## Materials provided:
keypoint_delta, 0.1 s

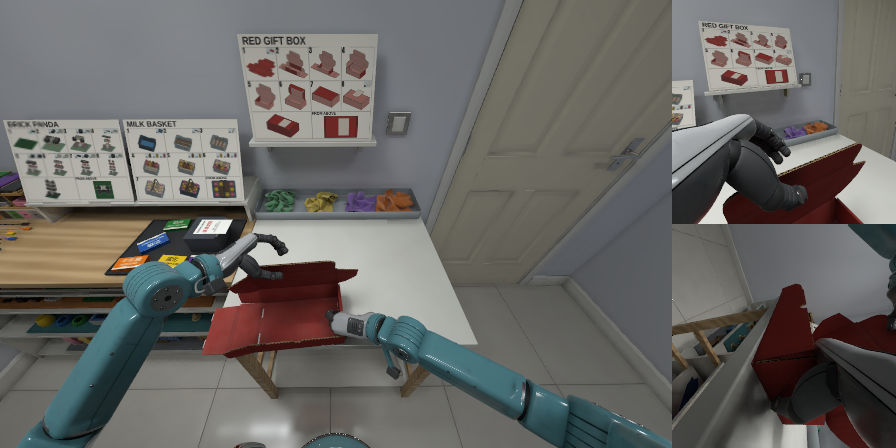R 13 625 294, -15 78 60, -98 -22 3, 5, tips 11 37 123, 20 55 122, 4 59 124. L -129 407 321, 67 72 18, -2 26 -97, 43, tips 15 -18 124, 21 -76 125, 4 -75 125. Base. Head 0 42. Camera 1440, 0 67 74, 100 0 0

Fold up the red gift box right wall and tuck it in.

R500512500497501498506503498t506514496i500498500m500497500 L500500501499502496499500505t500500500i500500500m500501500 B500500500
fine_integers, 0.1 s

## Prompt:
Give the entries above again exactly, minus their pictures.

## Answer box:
keypoint_delta, 0.1 s

R 13 625 294, -15 78 60, -98 -22 3, 5, tips 11 37 123, 20 55 122, 4 59 124. L -129 407 321, 67 72 18, -2 26 -97, 43, tips 15 -18 124, 21 -76 125, 4 -75 125. Base. Head 0 42. Camera 1440, 0 67 74, 100 0 0

Fold up the red gift box right wall and tuck it in.

R500512500497501498506503498t506514496i500498500m500497500 L500500501499502496499500505t500500500i500500500m500501500 B500500500
fine_integers, 0.1 s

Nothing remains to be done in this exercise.